Boris Johnson signalled that England’s strict lockdown will continue for at least another five weeks, as he warned that 8 March was the earliest date on which schoolchildren could return to the classroom.
When schools were closed to most pupils earlier this month, the prime minister said it would initially be until after the February half-term.
But he announced to MPs on Wednesday that only by the middle of next month would the government have a clearer idea of the impact of the vaccine on the pandemic.
“The first sign of normality starting to return should be pupils going back to their classrooms,” Johnson said.
Unions warned that setting a target date of 8 March for schools to return could create false hope, with Mary Bousted from the National Education Union cautioning: “The prime minister may now be immune to the embarrassment of U-turns, but school leaders, teachers and support staff, not to mention families and students, are utterly exhausted by them.”
Speaking after confirming plans to require British citizens returning from high-risk countries to quarantine, the prime minister promised that in the week of 22 February the government would set out a “gradual and phased approach towards easing the restrictions in a sustainable way”.
“By then we will know much more about the effect of vaccines in preventing hospitalisations and deaths, using data from the UK but also other nations such as Israel. We will know how successful the current restrictions have been in driving down infections,” Johnson said.
“We will also know how many people are still in hospital with Covid, which we simply can’t predict with certainty today. So we will then be in a better position to chart a course out of lockdown without risking a further surge that would overwhelm the NHS.”
Another 1,725 people were reported on Wednesday to have died within 28 days of a positive Covid test, bringing the total death toll by that measure to 101,887. 25,308 new infections were identified, down 13,597 on the same day last week.
The government is expected to publish a “roadmap,” as it did during last year’s lockdown, setting out its criteria for reopening different sectors.
The prime minister said the 8 March date was based on the thinking that if the NHS is successful in vaccinating the four most vulnerable groups by 15 February, these people will by then have had three weeks to develop immunity.
He said he hoped “all schools will go back” on 8 March, suggesting the government may have moved away from a regional approach to lifting restrictions. “That’s the earliest we can do it, and it depends on lots of things going right,” he said.
Johnson expressed sympathy “for parents and for carers who’ve spent so many months not only home schooling but meeting the myriad needs of their children from breakfast to bedtime”.
He announced £300m in extra government funding for catchup teaching for children who have fallen behind, and promised families would continue to receive free school meals support until March.
That is not expected to include food vouchers being issued during half-term, however. Instead, parents are expected to have to rely on the separate Covid winter grant scheme.
Dr Patrick Roach, the general secretary of the NASUWT teachers’ union, said: “Given previous experience, the announcement of arbitrary dates for schools to reopen to all pupils can be profoundly unhelpful to parents and to those working in schools.
“However, a clear plan for how schools will be fully reopened whenever the lockdown restrictions are lifted remains a key question which the government must now work urgently and openly with the profession to address.”

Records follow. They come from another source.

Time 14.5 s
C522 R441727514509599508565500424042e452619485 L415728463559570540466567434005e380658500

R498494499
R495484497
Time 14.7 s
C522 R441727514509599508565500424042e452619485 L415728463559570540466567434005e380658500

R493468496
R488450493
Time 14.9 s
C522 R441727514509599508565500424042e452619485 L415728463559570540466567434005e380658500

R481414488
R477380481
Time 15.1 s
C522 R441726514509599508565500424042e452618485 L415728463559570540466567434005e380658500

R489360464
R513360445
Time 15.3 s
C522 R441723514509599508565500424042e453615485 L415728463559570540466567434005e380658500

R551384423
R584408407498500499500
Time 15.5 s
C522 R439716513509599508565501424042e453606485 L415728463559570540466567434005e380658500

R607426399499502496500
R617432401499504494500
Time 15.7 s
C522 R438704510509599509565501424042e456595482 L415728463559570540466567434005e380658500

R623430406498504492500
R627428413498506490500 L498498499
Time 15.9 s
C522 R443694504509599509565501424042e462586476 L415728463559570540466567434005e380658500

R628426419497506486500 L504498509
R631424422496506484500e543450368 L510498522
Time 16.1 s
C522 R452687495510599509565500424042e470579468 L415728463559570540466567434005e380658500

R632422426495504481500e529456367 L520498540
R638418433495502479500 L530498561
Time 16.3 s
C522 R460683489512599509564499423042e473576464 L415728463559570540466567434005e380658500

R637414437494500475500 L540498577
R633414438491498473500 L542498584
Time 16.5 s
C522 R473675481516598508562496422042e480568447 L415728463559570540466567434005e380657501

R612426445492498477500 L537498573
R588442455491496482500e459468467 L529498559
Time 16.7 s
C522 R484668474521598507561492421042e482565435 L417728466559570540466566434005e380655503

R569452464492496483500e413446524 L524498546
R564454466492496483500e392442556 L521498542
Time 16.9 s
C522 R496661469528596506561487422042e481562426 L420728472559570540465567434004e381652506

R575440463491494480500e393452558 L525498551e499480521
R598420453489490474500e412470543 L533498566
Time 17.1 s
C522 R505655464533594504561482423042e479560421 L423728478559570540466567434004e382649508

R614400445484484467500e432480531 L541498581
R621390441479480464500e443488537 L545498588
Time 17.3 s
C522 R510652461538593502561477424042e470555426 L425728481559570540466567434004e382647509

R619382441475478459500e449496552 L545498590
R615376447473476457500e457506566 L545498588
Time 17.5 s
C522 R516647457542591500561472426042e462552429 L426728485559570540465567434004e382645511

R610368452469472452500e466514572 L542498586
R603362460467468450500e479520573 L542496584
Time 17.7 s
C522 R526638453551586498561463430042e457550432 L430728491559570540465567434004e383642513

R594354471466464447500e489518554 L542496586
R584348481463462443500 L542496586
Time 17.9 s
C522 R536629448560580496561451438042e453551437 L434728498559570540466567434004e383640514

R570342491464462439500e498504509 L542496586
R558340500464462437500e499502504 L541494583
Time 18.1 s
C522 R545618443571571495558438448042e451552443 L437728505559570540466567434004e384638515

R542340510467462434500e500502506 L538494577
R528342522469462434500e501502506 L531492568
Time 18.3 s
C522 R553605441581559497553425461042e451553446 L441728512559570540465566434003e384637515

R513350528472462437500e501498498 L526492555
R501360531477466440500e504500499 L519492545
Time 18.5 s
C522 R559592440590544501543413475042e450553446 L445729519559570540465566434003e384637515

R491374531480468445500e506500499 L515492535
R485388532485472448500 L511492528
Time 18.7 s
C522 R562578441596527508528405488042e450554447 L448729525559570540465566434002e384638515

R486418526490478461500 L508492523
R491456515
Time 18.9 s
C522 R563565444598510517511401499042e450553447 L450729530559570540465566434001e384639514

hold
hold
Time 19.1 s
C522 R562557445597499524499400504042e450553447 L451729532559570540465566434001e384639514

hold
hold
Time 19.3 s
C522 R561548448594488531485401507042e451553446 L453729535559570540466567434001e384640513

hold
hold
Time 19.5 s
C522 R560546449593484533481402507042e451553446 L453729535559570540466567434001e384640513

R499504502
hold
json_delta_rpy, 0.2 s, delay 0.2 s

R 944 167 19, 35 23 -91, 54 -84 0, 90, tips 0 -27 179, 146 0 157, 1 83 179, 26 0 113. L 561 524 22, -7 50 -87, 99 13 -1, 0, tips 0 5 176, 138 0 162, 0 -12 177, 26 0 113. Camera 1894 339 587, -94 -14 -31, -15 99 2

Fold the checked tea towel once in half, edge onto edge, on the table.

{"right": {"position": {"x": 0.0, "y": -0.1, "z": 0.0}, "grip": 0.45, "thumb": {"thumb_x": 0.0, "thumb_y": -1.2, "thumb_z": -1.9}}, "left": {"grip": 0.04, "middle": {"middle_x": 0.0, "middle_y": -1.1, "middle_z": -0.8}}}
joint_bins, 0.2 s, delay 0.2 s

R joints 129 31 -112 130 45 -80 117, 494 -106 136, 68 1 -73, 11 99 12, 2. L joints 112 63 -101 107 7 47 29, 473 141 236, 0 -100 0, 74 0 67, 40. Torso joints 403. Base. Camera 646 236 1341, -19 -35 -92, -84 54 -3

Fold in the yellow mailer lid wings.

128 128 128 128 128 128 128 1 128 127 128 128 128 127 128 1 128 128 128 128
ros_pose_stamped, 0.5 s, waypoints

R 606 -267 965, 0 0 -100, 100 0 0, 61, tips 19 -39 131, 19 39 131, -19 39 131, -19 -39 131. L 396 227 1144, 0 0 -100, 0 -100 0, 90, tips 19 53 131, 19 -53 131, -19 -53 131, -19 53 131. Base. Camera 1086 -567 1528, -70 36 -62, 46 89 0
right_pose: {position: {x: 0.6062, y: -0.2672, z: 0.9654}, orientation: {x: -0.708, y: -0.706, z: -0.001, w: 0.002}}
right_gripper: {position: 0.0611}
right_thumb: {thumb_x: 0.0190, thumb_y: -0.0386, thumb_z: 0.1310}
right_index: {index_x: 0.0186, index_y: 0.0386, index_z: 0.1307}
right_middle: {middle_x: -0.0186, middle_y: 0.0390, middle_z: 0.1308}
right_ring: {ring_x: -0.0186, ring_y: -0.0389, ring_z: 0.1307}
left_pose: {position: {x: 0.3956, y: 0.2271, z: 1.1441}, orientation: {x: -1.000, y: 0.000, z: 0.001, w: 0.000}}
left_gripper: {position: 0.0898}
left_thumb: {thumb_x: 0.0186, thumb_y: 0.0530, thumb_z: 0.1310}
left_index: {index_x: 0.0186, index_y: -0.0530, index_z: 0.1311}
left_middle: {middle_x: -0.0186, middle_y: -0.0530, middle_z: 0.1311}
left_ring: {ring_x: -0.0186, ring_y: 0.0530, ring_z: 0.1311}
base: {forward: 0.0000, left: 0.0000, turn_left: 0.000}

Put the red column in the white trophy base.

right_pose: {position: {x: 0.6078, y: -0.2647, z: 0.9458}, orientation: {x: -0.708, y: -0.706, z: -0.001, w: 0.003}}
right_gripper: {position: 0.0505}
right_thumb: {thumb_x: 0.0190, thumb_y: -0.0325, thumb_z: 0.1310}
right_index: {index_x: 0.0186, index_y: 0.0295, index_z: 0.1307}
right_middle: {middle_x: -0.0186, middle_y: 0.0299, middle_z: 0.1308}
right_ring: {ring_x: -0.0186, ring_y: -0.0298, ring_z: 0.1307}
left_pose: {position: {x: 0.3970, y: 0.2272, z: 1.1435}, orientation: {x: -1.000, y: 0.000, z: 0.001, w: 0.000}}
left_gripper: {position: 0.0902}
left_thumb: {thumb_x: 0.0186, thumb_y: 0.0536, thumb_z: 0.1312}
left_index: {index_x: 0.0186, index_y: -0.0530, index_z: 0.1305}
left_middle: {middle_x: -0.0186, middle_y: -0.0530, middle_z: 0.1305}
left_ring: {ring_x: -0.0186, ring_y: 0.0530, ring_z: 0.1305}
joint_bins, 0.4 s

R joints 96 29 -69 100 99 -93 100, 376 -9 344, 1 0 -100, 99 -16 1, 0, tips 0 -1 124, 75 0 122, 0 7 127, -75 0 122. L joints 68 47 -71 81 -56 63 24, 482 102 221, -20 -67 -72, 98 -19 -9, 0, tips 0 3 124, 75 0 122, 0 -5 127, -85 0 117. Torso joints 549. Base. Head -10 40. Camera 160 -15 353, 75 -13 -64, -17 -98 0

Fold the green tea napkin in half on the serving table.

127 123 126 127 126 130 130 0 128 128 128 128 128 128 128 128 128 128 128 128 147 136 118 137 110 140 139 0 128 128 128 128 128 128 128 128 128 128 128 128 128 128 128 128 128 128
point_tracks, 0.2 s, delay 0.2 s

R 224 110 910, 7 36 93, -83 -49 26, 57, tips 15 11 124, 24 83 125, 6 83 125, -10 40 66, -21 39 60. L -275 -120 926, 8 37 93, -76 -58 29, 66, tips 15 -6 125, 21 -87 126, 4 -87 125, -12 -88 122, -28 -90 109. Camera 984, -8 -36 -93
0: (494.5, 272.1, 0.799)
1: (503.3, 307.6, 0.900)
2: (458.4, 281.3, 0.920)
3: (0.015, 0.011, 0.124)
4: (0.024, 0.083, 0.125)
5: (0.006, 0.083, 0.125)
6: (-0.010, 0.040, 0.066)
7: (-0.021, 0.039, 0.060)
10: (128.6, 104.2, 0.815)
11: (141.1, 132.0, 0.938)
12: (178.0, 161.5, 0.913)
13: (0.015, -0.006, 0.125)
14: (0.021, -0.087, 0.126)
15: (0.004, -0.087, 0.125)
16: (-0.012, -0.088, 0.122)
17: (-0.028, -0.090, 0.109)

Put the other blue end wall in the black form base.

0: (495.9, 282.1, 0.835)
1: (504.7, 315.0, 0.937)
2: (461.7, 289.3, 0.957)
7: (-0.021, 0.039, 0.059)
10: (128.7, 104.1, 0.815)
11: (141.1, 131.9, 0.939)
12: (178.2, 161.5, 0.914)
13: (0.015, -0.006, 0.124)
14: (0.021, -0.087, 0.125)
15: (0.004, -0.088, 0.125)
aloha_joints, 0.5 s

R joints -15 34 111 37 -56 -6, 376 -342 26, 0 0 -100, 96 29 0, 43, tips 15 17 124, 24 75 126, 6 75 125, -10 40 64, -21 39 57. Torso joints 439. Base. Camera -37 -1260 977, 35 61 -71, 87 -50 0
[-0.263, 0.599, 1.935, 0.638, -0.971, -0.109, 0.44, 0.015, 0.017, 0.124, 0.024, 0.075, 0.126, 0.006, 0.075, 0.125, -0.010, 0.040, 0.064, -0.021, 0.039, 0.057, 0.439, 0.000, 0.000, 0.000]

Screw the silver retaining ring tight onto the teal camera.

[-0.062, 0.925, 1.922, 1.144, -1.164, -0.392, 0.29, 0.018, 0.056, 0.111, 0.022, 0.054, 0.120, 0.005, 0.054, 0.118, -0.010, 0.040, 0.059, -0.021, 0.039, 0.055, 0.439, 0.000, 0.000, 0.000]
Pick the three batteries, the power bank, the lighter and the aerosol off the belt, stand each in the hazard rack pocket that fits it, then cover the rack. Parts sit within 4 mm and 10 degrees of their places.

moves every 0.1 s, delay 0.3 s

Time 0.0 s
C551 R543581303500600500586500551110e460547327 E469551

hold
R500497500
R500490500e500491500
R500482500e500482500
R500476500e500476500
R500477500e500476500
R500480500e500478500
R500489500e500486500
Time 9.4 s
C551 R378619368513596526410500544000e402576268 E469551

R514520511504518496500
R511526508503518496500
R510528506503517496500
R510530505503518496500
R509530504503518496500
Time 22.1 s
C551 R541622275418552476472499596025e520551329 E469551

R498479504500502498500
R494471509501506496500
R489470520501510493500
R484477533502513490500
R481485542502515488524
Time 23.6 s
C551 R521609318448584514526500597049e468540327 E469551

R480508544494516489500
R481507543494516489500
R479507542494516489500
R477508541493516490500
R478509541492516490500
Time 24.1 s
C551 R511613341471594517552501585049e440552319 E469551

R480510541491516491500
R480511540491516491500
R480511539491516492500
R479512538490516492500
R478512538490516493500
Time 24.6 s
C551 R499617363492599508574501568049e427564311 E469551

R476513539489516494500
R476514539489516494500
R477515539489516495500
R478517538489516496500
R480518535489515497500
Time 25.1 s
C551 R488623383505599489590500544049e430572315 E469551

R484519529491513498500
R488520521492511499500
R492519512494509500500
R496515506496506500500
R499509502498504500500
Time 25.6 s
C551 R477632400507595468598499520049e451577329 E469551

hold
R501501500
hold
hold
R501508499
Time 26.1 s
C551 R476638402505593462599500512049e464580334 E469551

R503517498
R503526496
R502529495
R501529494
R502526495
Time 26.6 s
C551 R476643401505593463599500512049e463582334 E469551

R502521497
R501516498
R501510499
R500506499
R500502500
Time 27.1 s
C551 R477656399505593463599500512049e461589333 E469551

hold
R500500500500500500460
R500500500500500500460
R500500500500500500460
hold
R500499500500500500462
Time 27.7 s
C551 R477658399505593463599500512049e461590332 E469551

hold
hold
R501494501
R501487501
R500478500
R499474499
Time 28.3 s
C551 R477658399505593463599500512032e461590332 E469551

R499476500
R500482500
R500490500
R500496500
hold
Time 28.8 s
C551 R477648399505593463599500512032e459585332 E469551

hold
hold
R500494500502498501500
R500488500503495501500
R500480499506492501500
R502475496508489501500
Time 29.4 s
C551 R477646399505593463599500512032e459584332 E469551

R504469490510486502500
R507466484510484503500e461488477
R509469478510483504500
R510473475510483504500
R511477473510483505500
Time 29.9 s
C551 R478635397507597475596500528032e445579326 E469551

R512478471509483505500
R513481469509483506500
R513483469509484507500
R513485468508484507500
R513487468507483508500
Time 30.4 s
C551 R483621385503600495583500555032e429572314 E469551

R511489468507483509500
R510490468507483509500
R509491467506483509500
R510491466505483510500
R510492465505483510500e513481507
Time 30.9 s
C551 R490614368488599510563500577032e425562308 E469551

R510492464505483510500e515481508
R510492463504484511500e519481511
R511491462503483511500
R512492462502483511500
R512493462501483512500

The closure of schools across England was announced on 4 January alongside the lockdown, just a day after they had been allowed to open across most of the country.
Johnson made the latest schools announcement as part of a Covid update to the House of Commons, a day after official figures confirmed that more than 100,000 people have now died with the virus in the UK.
Challenged at Wednesday’s Downing Street press conference about whether he had made mistakes in his handling of the pandemic, the prime minister said: “Of course I take full responsibility for everything.”
But he added: “What I would say humbly and respectfully to those who make criticisms of what the government and what our colleagues have been trying to do is that in situations like this, where you have such very, very brutal and difficult dilemmas there are no easy answers, and very often there are no good answers at all.”
He said there would be a “full inquiry” into the pandemic; but he did not believe the time was right for that now, with the country still fighting to control the virus.
Chief scientific adviser, Patrick Vallance, stressed the continued prevalence of the virus, underlining the fact that cases and hospitalisations remain extremely high.
The prime minister told MPs on Wednesday that the best way of honouring the memory of those who had died from Covid was to “persevere against this virus with ever greater resolve”.
He announced that 6.8 million people have now been vaccinated: 13% of the adult population.
Johnson also set out plans for passengers from the countries already facing the toughest travel restrictions to the UK to have to quarantine in government-provided accommodation at their own expense. “They will be met at the airport and transferred into quarantine,” he said.
The Labour leader, Keir Starmer, had earlier called for all teachers and school support staff to be vaccinated during the February half-term, to help expedite the reopening of schools.